The balanced equation for this reaction is:
C6H12O6 + 6O2 → 6CO2 + 6H2O
From the equation, we can see that 1 molecule of glucose reacts with 6 molecules of oxygen to produce 6 molecules of carbon dioxide.
To find the volume of carbon dioxide produced, we can use the concept of molar ratios. First, we need to convert the volume of oxygen given (3.75 liters) into moles using the ideal gas law.
PV = nRT
where P is the pressure, V is the volume, n is the number of moles, R is the ideal gas constant, and T is the temperature.
Since the question mentions "STP" (Standard Temperature and Pressure), we can assume the values of STP: P = 1 atm (atmosphere) and T = 273.15 K (Kelvin).

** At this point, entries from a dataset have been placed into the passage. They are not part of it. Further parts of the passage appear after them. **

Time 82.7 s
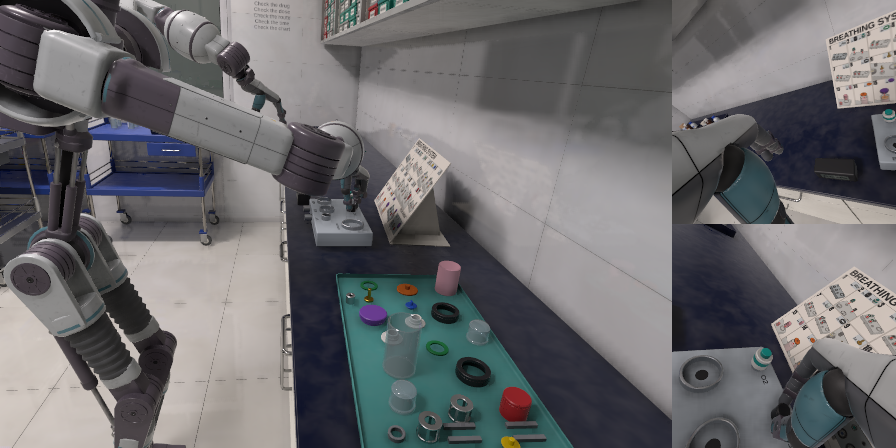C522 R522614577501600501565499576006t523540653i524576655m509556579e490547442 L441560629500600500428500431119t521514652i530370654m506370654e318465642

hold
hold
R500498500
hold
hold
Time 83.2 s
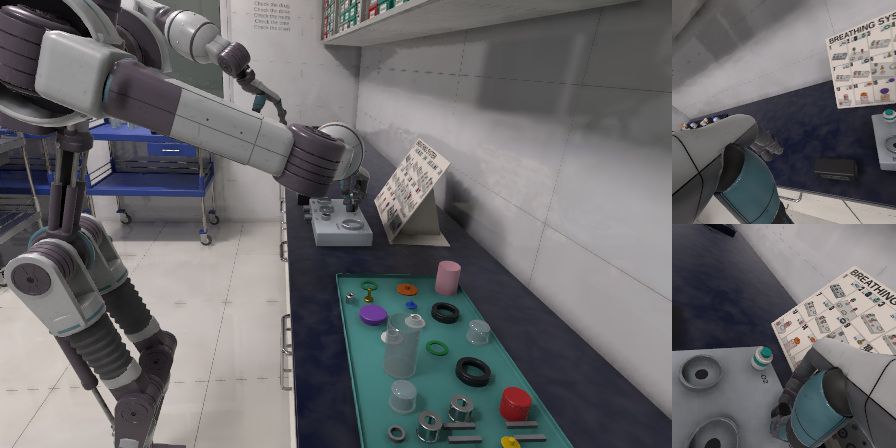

Using the ideal gas law, we can calculate the number of moles of oxygen:
n = PV / RT
Let's assume that the pressure is 1 atm and the temperature is 273.15 K. We can then calculate the number of moles of oxygen:
n = (1 atm) * (3.75 L) / (0.0821 L.atm/mol.K * 273.15 K) ≈ 0.172 moles of oxygen
Since the reaction is balanced in a 1:6 ratio, we can multiply the number of moles of oxygen by 6 to find the number of moles of carbon dioxide produced:
0.172 moles of O2 * 6 moles of CO2 / 1 mole of O2 = 1.032 moles of CO2
Finally, we can convert the moles of carbon dioxide back into volume using the ideal gas law:
V = nRT / P
Using the same values for pressure and temperature, and the moles we found above, we can calculate the volume of carbon dioxide produced:
V = (1.032 moles) * (0.0821 L.atm/mol.K) * (273.15 K) / (1 atm) ≈ 22.47 liters
Therefore, when 3.75 liters of oxygen reacts with excess glucose at STP, it produces approximately 22.47 liters of carbon dioxide.